Materials 2018, 11(1), 68; https://doi.org/10.3390/ma11010068
Submission received: 3 December 2017
/
Revised: 26 December 2017
/
Accepted: 29 December 2017
/
Published: 4 January 2018
(This article belongs to the Section Carbon Materials)
Abstract
:Graphene oxide (GO) is emerging as a promising nanomaterial with potential application in the detection and analysis of amino acids, DNA, enzymes, and proteins in biological fluid samples. So, the reaction of GO with amino acids should be characterized and determined before using it in biosensing methods and devices. In this study, the reaction of tyrosine amino acid (Tyr) with GO was characterized using FT-IR, UV-vis spectrophotometry, and scanning electron microscopy (SEM) before its use. The optimum conditions for GO’s interaction with Tyr amino acid have been studied under variable conditions. The optimum conditions of pH, temperature, shaking time, and GO and tyrosine concentrations for the uptaking of tyrosine amino acid onto the GO’s surface from aqueous solution were determined. The SEM analysis showed that the GO supplied was in a particle size range between 5.4 and 8.1 nm. A pH of 8.4–9.4 at 25 °C and 5 min of shaking time were the optimum conditions for a maximum uptake of 1.4 μg/mL of tyrosine amino acid onto 0.2 mg/mL of GO.
1. Introduction
Graphene oxide (GO) is a novel single-atom-thick and two-dimensional carbon material produced by the oxidation of graphite that contains oxygen functional groups, such as epoxides, phenol hydroxyls, and carboxylic groups [1,2,3]. The oxygenated lattice of GO not only facilitates better water solubility and stability, but allows for noncovalent interaction with diols, amine functional groups, and phenyls in biomolecules through electrostatic interaction, π–π stacking, and hydrogen bonding to enable the recognition of biomolecules with detectable specificity [4]. Recently, GO has attracted considerable attention due to its extraordinary electronic, optical, and thermal properties in comparison to other nanomaterials. The superior characteristics of GO, such as its large surface area, good water dispersibility and biocompatibility, facile surface modification, and low manufacturing cost, make it a promising material for biotechnology and biosensing applications [5,6,7,8]. GO has been shown to quench organic fluorescence molecules due to long-range nano-scale energy transfer [9].

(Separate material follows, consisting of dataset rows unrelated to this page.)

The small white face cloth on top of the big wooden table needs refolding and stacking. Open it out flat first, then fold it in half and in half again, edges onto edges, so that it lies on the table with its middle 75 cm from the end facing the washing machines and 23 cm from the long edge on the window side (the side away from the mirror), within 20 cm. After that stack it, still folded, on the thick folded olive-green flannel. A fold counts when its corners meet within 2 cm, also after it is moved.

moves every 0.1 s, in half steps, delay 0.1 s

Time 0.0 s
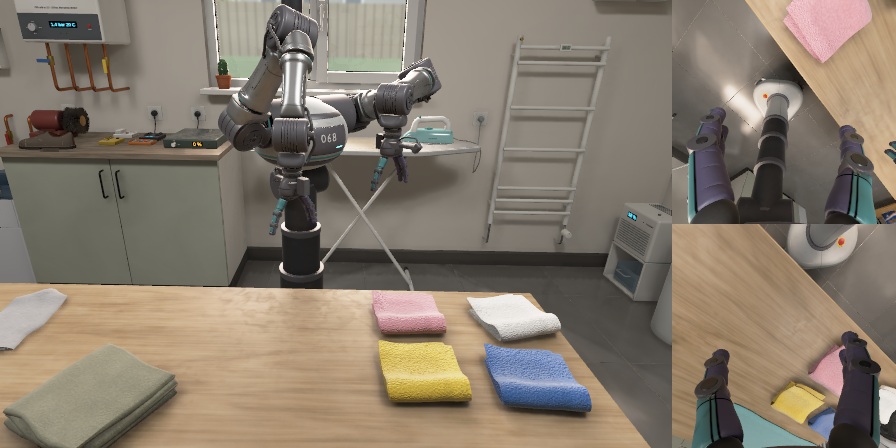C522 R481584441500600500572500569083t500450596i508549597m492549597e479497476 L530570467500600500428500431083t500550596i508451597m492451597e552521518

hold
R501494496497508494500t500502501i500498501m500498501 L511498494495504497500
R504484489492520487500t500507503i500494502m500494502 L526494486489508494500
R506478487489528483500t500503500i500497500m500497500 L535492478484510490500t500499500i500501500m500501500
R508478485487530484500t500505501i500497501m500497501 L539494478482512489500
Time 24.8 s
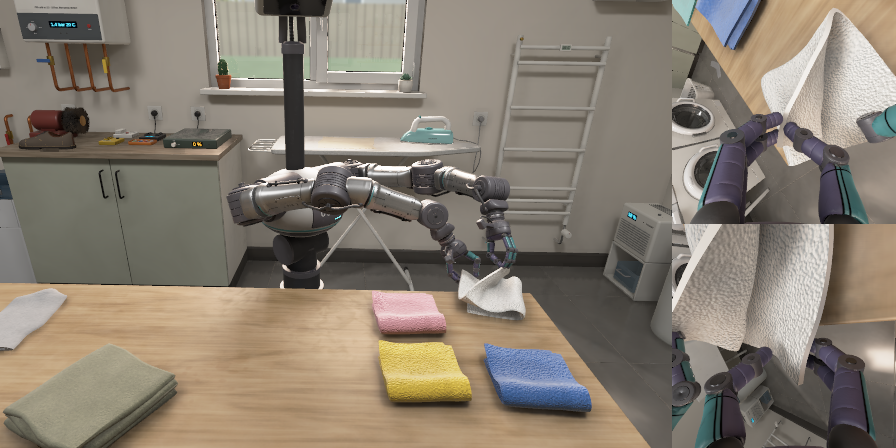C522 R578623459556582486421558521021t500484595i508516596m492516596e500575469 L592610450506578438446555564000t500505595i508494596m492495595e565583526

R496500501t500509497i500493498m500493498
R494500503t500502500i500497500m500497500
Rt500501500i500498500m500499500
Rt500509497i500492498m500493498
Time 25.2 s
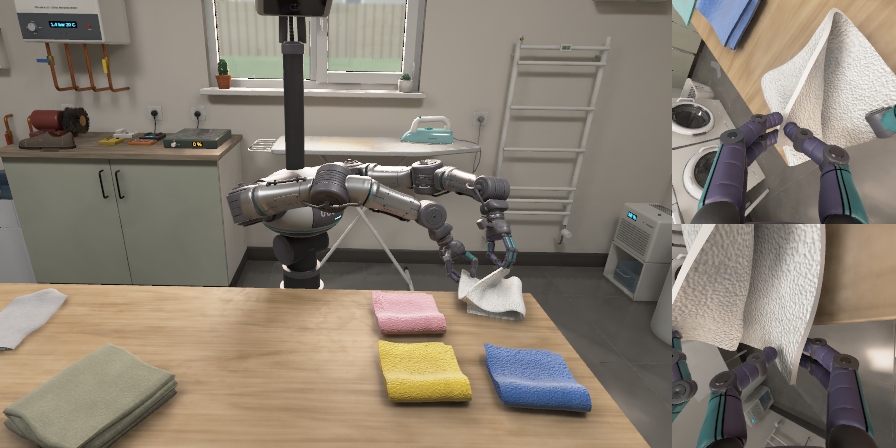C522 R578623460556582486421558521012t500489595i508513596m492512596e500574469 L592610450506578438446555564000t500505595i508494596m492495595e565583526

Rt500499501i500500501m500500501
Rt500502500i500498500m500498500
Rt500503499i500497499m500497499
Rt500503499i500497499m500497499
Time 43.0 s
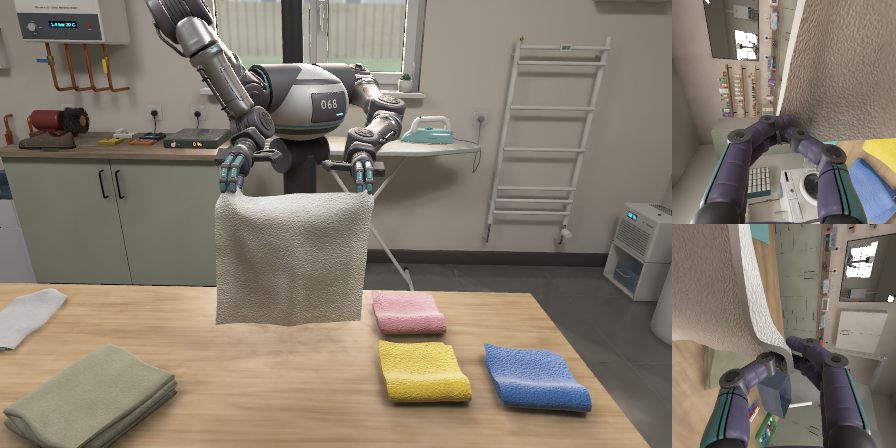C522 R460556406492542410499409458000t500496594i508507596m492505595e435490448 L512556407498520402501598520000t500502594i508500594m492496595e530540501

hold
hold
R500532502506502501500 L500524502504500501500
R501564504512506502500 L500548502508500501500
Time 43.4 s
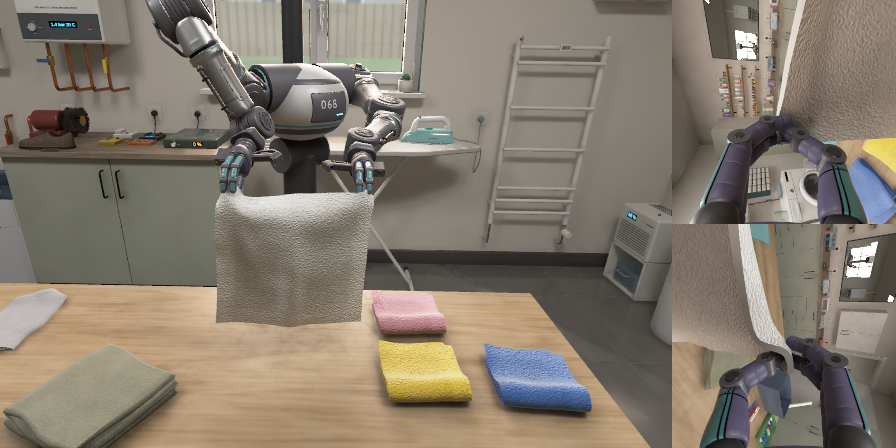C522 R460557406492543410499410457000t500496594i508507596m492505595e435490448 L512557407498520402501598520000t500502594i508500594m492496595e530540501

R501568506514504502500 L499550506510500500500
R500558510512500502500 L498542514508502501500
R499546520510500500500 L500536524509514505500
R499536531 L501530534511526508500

Recent experimental results indicate that some amino acids, peptides, and proteins can be quickly adsorbed onto the surface of GO because of electrostatic interaction, hydrophobic interaction, and hydrogen bonding [10]. Amino acids are molecules containing at least one amino group, a carboxylic group, and a side chain that varies between different amino acids. Amino acids are important to life and have many functions in metabolism; one particularly important function is to serve as the building blocks of proteins. Many proteins have residual amino acids in their structure, such as tryptophan and tyrosine (Tyr), and due to their central role in biochemistry, amino acids are important in nutrition and are commonly used in food technology and industry. Tyrosine and Tryptophan are two amino acids that contribute to our emotional well-being and mental alertness as well as participate in a wide variety of other healthful benefits [11]. Amino acids appear as promising molecules to be immobilized on nanomaterials [12,13,14]. One of the recent studies in this area used GO as an optical sensor for the determination of the L-tryptophan amino acid (Trp) in the presence of other amino acids, such as L-asparagine, L-histidine, L-phenylalanine, L-arginine, L-tyrosine, L-lysine, L-ascorbic acid, tartaric acid and uric acid, by a spectrofluorometric method [15]. The chemical composition of GO is not yet fully known, and due to the high reactivity of the oxygenated groups, mainly the epoxy, hydroxyl, and carboxyl groups, several derivatization reactions may occur at the same time [16]. In this study, graphene oxide was used as an absorbing material for tyrosine amino acids in aqueous solution. Different parameters were tested to determine the optimum conditions for the uptaking of tyrosine amino acid, such as pH, temperature, GO and tyrosine concentration, and shaking time. These data showed that the uptake of tyrosine amino acid on the surface of GO can serve as a technique for the separation and determination of amino acids or protein with residual tyrosine amino acid from aqueous and biological fluids.
2. Experimental
2.1. Material and Instruments
Graphene oxide was obtained from Advanced Chemical Supplier ACS Material LLC., Pasadena, CA, USA. The particle size of the GO was determined by Scanning Electron Microscopy (SEM-FEI, FEG Quants 250, Hillsboro, OR, USA, magnification 20–1,000,000× high resolution). All spectrophotometric measurements were carried out at 25 ± 1 °C using a UV-vis spectrophotometer model (UV-1800 SHIMADZU, Nakagyo-KU, Kyoto, Japan). Fourier Transform Infrared Spectroscopy (FTIR) was carried out using a Nicolet iS 10 Thermo scientific (Waltham, MA, USA). A bench-top M545 meter was applied to adjust the pH (Pinnacle, Corning, NY, USA). A bench-top sonicator of Model 1510 was used to disperse graphene oxide in water and for the shaking time experiments (Branson, Danbury, CT, USA). The tyrosine amino acids were delivered from Sigma Co. (Munich, Germany).
2.2. Methods
2.2.1. Particle Size Determination of GO
The shape and size of the GO were studied by scanning electron microscopy (SEM-FEI, FEG Quants 250, Hillsboro, OR, USA, magnification 20–1,000,000× high resolution).
2.2.2. FT-IR of GO
Fourier Transform Infrared Spectroscopy (FTIR) with a Nicolet iS 10 Thermo scientific (Waltham, MA, USA) was used to record and characterize the spectra of the GO before uptake within a scanning range of 400–4000 cm−1.
2.2.3. UV-vis of GO
UV-vis spectral data were measured on a spectrophotometer (UV-1800 SHIMADZU, Nakagyo-KU, Kyoto, Japan) in an aqueous solution of GO, Tyr, and GO–Tyr. The maximum absorption of wavelength was 279 nm for Tyr and 223 nm for GO, and the absorption spectra and area under peak were measured and calculated for different variables at 274 nm.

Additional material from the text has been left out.